Tomorrow is a demanding day. Lots of new work, unfamiliar from our ground training. We’ve been flying a long time, new tasks appear, and cargo vehicles deliver the necessary equipment.
What I want to say is this — they often repeat the phrase to us from the ground: “Take care of each other.” Before the flight, I accepted it too, and it resonated with my convictions, but up here it sounds like a generic phrase, nice but lifeless. The more accurate thing to say here would be: “Don’t cross the line of good relations; be decent in everything, from small things to large.”

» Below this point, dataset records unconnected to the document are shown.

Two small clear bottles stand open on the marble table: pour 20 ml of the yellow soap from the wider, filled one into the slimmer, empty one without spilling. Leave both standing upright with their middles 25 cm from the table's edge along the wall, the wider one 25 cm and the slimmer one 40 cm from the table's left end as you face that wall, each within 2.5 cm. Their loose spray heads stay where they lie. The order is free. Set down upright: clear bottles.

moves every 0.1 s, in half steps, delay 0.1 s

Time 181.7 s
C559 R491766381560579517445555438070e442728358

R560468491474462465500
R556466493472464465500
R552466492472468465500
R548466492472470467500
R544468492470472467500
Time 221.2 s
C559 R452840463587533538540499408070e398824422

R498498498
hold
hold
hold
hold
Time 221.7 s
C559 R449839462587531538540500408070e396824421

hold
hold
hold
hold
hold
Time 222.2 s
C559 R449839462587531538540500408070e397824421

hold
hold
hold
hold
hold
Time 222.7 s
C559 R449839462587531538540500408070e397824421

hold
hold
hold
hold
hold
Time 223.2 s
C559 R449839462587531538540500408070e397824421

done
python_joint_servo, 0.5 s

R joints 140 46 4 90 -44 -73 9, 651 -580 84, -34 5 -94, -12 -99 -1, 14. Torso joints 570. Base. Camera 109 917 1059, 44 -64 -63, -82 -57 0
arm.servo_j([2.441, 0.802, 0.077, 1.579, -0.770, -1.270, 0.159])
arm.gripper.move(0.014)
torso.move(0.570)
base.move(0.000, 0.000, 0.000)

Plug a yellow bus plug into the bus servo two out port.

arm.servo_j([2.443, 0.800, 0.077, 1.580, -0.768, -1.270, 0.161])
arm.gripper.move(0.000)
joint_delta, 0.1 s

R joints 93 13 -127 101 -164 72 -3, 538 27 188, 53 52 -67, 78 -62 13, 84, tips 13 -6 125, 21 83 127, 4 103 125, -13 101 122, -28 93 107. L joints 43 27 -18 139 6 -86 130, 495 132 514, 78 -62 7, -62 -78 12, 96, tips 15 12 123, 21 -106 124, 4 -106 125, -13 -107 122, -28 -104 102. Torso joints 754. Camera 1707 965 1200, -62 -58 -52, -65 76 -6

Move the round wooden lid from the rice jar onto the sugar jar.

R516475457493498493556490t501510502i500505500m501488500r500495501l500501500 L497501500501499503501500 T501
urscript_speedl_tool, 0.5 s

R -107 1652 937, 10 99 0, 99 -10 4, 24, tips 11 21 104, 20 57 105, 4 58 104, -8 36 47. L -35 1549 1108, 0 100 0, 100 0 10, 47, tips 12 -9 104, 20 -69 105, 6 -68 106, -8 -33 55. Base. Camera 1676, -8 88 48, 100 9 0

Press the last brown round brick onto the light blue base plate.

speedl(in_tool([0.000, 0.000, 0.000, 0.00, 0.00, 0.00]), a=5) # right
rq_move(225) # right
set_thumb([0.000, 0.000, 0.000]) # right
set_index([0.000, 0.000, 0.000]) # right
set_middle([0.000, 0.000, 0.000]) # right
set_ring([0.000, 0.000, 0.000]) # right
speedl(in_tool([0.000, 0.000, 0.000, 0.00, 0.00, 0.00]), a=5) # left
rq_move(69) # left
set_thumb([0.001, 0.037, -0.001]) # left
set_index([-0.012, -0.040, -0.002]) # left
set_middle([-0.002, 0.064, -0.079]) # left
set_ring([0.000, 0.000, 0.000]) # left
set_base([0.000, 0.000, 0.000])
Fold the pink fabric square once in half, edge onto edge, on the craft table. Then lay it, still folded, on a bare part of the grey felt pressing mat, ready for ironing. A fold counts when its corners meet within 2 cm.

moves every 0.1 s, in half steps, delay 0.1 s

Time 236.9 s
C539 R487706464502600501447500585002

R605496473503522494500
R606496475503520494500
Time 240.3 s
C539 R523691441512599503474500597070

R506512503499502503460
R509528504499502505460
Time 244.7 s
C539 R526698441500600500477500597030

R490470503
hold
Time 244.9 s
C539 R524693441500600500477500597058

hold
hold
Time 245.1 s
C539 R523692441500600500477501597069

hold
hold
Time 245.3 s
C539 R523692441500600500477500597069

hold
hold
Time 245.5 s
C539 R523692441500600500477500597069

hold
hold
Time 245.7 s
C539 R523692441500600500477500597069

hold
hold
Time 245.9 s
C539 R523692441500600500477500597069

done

Tomorrow marks 25 years since the beginning of the space era, which started with the launch of the Soviet Earth satellite. I remember celebrating the twentieth anniversary of that date at Baikonur, when we were preparing the Salyut-6 station and its first crew — Kovalyonok and Ryumin — for flight. In the evening, after work, we gathered in the cafeteria at the pad from which the first satellite was launched and Yuri Gagarin lifted off. At the table were many of those who created the space technology, built Baikonur, were the first to blaze humanity’s new road. They told us they arrived in these parts in the summer of 1955. And work here began with the search for water. It’s hard to believe that in just 2 years, in the times of postwar devastation and many deprivations for our people, an entire city was built, a launch complex with factories, roads, and the launch of the first artificial Earth satellite was carried out. I spoke about this in a television report. And in the fact that it was precisely our Motherland, our people, that history determined would be first to rise to a new level of knowledge, there is undoubtedly a great logic. I remember well those days when crowds of people gathered in the streets in the evenings to see the satellite. The times of its passage over the country’s cities were announced on the radio. And it was visible as an ordinary star — what was striking was only that it moved, flickering against the background of fixed stars. Everyone who saw it felt like discoverers. At the time, many couldn’t imagine what a satellite was, what force launched it into space, how it flew, and what kind of speed 8 kilometers per second was. They measured it against the distance to the nearest city or Moscow, how fast you’d get there. It was science fiction that had suddenly become reality — and a reality they themselves had made possible.